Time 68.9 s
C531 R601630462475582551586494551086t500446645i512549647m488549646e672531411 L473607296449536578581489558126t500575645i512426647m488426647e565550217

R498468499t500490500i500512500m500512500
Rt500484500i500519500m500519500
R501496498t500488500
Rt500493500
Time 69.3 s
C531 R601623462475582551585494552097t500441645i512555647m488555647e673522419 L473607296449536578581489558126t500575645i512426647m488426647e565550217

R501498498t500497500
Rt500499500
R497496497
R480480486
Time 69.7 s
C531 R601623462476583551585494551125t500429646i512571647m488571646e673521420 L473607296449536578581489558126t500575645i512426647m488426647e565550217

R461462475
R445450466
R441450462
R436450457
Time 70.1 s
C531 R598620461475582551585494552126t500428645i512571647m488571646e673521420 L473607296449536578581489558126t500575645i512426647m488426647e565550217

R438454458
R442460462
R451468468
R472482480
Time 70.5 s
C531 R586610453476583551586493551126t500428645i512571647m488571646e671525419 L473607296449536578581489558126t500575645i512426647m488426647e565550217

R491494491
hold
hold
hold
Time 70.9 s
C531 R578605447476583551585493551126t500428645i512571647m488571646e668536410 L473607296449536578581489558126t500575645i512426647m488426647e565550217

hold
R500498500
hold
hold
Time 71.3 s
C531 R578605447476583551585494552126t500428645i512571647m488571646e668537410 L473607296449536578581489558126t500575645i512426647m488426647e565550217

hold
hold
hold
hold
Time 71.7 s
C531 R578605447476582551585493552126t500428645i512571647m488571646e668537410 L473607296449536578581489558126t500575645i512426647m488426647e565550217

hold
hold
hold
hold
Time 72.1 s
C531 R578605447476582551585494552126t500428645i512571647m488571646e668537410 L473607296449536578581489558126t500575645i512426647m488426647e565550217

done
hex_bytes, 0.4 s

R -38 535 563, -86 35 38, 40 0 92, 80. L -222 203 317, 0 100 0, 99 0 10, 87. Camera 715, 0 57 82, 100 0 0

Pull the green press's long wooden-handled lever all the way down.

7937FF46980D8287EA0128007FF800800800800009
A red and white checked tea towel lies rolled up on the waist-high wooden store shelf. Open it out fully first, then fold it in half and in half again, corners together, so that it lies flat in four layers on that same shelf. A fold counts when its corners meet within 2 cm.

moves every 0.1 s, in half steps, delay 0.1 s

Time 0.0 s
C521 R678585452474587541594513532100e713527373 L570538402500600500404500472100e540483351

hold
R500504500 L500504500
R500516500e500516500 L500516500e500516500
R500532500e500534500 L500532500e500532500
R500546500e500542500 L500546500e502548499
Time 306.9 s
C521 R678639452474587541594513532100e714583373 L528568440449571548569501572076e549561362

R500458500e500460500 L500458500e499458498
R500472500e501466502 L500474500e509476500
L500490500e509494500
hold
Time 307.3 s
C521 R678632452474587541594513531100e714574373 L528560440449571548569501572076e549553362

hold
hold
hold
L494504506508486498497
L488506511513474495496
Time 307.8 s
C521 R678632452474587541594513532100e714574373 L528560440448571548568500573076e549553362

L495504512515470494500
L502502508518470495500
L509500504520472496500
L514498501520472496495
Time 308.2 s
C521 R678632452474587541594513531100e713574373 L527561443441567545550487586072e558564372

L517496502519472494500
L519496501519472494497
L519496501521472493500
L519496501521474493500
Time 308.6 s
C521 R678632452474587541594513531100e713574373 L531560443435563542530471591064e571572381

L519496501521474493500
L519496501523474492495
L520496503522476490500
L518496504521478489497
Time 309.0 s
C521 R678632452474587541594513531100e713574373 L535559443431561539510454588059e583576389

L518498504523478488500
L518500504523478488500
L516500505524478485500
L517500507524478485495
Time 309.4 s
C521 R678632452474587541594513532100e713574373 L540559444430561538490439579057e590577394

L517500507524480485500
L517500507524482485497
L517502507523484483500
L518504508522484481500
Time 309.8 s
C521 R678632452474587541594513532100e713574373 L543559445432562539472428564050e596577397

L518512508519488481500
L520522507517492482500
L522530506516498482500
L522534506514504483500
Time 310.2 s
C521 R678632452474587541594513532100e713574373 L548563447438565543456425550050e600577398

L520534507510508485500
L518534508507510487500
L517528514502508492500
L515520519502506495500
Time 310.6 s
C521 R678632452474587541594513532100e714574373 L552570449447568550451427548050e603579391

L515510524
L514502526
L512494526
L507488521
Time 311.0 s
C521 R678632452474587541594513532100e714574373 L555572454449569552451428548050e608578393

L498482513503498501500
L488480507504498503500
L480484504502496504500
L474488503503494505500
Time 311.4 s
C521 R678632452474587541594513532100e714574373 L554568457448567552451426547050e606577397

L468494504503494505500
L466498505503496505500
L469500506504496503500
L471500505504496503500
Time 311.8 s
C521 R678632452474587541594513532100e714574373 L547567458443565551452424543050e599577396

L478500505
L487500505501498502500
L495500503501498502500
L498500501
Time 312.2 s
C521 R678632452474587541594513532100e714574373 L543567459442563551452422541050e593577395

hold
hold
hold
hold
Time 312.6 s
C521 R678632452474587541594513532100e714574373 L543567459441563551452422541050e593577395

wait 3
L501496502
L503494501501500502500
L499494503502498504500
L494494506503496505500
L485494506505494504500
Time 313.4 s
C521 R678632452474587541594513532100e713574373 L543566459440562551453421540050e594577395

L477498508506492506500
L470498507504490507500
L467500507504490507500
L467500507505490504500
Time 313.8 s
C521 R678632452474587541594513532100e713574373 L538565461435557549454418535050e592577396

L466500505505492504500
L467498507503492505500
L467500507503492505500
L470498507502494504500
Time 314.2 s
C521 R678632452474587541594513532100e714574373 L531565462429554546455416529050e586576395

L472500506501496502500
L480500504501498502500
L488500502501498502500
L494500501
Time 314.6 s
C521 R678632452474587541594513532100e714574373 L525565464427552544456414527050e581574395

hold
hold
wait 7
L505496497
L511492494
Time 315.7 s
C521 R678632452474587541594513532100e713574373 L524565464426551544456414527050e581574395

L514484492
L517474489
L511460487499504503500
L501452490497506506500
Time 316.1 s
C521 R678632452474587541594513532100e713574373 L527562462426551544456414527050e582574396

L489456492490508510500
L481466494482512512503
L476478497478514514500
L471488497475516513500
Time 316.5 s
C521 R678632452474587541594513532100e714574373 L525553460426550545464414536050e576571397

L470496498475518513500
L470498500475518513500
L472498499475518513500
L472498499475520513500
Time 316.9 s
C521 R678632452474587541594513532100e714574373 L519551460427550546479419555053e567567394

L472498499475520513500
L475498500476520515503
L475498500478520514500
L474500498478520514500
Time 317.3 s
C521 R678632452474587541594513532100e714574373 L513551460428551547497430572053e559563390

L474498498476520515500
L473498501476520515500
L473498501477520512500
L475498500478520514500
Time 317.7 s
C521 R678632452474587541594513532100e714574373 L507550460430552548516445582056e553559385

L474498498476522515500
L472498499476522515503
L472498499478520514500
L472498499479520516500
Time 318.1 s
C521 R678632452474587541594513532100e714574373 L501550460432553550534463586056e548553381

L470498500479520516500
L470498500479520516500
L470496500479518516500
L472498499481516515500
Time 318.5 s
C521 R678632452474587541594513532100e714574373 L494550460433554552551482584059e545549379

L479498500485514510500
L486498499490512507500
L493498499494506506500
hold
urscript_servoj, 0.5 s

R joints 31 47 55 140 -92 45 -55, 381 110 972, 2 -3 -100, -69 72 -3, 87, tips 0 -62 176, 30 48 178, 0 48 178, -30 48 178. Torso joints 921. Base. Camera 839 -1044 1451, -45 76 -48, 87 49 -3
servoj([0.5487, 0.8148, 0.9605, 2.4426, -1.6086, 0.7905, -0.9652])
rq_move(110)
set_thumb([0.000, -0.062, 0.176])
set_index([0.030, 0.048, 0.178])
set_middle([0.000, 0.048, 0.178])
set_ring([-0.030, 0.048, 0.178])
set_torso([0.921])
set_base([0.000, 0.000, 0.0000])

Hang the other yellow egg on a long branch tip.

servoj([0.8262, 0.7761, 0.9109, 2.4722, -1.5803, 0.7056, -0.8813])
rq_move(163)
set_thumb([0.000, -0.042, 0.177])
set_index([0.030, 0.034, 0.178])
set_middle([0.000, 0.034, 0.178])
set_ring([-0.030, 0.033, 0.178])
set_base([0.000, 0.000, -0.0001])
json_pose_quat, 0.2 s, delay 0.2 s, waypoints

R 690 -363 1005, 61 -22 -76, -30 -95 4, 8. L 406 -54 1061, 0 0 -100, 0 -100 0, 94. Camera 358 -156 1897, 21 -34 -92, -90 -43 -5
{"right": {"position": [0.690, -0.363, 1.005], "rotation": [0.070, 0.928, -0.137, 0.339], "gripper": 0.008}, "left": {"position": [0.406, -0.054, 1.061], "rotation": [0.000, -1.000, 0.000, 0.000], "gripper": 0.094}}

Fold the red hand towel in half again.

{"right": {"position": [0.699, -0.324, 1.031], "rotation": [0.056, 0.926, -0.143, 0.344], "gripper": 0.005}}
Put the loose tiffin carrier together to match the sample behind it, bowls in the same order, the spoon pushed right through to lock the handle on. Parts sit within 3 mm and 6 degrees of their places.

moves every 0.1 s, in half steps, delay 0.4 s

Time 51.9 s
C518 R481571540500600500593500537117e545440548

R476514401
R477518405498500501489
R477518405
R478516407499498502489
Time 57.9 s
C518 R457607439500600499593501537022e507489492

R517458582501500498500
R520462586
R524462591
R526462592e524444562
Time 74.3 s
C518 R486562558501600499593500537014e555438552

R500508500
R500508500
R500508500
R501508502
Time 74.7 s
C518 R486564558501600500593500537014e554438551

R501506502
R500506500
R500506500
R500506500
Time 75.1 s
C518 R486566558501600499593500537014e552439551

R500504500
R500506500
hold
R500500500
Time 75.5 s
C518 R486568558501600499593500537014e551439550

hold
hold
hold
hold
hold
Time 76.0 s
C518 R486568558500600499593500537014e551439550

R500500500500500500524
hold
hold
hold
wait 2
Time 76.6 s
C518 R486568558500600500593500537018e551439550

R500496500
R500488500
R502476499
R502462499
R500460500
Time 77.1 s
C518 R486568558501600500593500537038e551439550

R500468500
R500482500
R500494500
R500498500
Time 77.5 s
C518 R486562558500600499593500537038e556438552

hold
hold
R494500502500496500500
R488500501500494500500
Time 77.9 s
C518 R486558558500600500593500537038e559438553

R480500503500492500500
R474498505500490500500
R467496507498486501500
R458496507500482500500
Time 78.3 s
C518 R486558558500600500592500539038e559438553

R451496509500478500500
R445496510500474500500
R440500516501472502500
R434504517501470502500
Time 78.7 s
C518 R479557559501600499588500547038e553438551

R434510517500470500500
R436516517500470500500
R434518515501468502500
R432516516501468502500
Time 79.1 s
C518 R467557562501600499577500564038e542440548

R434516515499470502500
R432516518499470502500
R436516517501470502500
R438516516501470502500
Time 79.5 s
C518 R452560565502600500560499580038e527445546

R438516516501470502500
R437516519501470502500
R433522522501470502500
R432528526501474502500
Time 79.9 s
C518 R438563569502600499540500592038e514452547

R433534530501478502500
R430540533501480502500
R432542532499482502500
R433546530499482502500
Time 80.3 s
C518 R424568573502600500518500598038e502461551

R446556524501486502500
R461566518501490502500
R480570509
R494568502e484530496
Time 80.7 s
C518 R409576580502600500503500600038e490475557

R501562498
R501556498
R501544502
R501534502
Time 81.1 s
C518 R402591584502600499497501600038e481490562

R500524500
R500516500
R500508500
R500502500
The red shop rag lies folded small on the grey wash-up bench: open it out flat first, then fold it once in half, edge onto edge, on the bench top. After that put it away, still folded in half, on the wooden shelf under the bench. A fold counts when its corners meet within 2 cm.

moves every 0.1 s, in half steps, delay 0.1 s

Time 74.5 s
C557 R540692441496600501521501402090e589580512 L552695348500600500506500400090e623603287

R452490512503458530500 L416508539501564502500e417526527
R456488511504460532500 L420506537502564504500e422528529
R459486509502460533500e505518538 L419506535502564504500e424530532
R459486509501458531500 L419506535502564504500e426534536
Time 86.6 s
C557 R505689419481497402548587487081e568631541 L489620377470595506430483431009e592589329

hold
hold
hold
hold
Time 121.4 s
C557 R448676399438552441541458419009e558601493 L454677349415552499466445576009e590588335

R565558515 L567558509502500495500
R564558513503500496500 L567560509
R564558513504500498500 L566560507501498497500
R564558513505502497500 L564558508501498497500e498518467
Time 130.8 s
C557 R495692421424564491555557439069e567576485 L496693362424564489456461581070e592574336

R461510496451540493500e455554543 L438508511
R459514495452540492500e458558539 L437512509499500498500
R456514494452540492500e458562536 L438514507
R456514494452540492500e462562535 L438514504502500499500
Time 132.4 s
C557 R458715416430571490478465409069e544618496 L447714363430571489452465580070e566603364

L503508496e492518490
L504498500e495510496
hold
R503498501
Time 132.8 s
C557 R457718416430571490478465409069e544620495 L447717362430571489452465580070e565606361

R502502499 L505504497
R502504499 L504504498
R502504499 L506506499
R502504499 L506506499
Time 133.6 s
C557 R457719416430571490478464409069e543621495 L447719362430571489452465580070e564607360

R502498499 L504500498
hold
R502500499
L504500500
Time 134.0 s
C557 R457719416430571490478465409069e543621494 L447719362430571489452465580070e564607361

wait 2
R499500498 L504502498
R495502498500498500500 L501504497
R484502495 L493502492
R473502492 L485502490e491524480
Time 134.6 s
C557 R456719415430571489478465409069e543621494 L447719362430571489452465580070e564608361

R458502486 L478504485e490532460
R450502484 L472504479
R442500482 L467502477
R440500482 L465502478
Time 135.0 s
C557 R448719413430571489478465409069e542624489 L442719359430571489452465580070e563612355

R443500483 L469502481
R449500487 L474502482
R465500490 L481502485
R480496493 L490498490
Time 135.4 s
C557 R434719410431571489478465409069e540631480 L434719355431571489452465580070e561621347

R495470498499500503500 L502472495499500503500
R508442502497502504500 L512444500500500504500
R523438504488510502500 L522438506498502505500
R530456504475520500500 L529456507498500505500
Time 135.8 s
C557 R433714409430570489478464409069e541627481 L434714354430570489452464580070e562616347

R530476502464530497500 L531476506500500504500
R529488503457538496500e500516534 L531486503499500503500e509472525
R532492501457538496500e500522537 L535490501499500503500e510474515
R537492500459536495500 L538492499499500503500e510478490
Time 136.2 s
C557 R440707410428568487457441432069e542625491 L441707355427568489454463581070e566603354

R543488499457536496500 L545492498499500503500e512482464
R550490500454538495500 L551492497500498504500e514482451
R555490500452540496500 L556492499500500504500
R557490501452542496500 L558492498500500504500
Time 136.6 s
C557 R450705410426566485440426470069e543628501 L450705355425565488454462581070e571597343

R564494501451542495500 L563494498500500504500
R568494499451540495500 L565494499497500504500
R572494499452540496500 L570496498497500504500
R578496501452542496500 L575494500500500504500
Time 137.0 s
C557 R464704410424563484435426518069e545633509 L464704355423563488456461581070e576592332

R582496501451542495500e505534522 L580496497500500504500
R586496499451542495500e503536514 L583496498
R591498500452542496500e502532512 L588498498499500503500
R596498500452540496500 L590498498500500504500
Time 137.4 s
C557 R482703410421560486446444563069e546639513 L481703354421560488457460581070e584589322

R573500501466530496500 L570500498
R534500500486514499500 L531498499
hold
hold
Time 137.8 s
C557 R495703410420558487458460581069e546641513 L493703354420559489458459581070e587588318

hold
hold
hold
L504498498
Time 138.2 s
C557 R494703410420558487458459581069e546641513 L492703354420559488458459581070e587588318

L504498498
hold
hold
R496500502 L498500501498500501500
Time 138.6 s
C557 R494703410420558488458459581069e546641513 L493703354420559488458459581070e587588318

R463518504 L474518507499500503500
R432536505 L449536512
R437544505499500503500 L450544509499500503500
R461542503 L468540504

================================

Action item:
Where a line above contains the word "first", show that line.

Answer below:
A red and white checked tea towel lies rolled up on the waist-high wooden store shelf. Open it out fully first, then fold it in half and in half again, corners together, so that it lies flat in four layers on that same shelf. A fold counts when its corners meet within 2 cm.
The red shop rag lies folded small on the grey wash-up bench: open it out flat first, then fold it once in half, edge onto edge, on the bench top. After that put it away, still folded in half, on the wooden shelf under the bench. A fold counts when its corners meet within 2 cm.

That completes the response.